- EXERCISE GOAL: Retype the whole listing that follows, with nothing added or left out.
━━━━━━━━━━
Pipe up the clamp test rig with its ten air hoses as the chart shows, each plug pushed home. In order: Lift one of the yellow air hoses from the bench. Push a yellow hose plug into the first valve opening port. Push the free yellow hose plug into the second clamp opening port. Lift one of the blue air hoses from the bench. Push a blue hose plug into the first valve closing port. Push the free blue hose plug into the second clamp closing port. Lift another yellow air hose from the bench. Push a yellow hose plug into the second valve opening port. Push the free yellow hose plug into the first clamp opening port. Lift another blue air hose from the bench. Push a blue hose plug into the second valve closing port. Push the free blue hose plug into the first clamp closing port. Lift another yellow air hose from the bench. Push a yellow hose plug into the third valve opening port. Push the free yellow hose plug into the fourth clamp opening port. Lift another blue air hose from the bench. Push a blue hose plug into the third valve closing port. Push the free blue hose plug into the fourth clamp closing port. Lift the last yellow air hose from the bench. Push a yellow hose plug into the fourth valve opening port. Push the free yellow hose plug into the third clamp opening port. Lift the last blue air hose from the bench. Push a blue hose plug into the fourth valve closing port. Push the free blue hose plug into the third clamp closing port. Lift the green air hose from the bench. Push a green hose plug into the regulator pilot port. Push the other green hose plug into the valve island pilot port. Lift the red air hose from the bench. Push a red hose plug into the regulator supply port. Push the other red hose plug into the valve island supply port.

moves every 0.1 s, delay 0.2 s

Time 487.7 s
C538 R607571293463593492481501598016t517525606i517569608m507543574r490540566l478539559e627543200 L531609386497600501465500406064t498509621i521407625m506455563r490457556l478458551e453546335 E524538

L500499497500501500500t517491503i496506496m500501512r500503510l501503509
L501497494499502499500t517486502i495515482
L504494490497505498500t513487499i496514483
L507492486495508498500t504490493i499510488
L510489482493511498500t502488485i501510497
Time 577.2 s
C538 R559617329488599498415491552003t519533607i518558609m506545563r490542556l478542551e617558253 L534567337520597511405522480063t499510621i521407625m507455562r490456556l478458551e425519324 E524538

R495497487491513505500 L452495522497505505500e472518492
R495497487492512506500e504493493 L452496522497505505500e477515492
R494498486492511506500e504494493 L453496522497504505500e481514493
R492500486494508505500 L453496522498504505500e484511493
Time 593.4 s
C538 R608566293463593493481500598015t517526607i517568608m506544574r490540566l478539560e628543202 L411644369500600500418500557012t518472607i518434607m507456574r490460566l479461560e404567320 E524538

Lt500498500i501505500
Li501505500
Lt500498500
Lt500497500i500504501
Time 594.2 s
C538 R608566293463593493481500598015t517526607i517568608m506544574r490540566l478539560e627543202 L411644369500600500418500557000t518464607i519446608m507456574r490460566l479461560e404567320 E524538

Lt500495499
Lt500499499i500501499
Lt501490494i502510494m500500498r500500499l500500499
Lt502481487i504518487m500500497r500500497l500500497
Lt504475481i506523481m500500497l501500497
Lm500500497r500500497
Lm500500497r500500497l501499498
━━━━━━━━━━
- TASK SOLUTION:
Pipe up the clamp test rig with its ten air hoses as the chart shows, each plug pushed home. In order: Lift one of the yellow air hoses from the bench. Push a yellow hose plug into the first valve opening port. Push the free yellow hose plug into the second clamp opening port. Lift one of the blue air hoses from the bench. Push a blue hose plug into the first valve closing port. Push the free blue hose plug into the second clamp closing port. Lift another yellow air hose from the bench. Push a yellow hose plug into the second valve opening port. Push the free yellow hose plug into the first clamp opening port. Lift another blue air hose from the bench. Push a blue hose plug into the second valve closing port. Push the free blue hose plug into the first clamp closing port. Lift another yellow air hose from the bench. Push a yellow hose plug into the third valve opening port. Push the free yellow hose plug into the fourth clamp opening port. Lift another blue air hose from the bench. Push a blue hose plug into the third valve closing port. Push the free blue hose plug into the fourth clamp closing port. Lift the last yellow air hose from the bench. Push a yellow hose plug into the fourth valve opening port. Push the free yellow hose plug into the third clamp opening port. Lift the last blue air hose from the bench. Push a blue hose plug into the fourth valve closing port. Push the free blue hose plug into the third clamp closing port. Lift the green air hose from the bench. Push a green hose plug into the regulator pilot port. Push the other green hose plug into the valve island pilot port. Lift the red air hose from the bench. Push a red hose plug into the regulator supply port. Push the other red hose plug into the valve island supply port.

moves every 0.1 s, delay 0.2 s

Time 487.7 s
C538 R607571293463593492481501598016t517525606i517569608m507543574r490540566l478539559e627543200 L531609386497600501465500406064t498509621i521407625m506455563r490457556l478458551e453546335 E524538

L500499497500501500500t517491503i496506496m500501512r500503510l501503509
L501497494499502499500t517486502i495515482
L504494490497505498500t513487499i496514483
L507492486495508498500t504490493i499510488
L510489482493511498500t502488485i501510497
Time 577.2 s
C538 R559617329488599498415491552003t519533607i518558609m506545563r490542556l478542551e617558253 L534567337520597511405522480063t499510621i521407625m507455562r490456556l478458551e425519324 E524538

R495497487491513505500 L452495522497505505500e472518492
R495497487492512506500e504493493 L452496522497505505500e477515492
R494498486492511506500e504494493 L453496522497504505500e481514493
R492500486494508505500 L453496522498504505500e484511493
Time 593.4 s
C538 R608566293463593493481500598015t517526607i517568608m506544574r490540566l478539560e628543202 L411644369500600500418500557012t518472607i518434607m507456574r490460566l479461560e404567320 E524538

Lt500498500i501505500
Li501505500
Lt500498500
Lt500497500i500504501
Time 594.2 s
C538 R608566293463593493481500598015t517526607i517568608m506544574r490540566l478539560e627543202 L411644369500600500418500557000t518464607i519446608m507456574r490460566l479461560e404567320 E524538

Lt500495499
Lt500499499i500501499
Lt501490494i502510494m500500498r500500499l500500499
Lt502481487i504518487m500500497r500500497l500500497
Lt504475481i506523481m500500497l501500497
Lm500500497r500500497
Lm500500497r500500497l501499498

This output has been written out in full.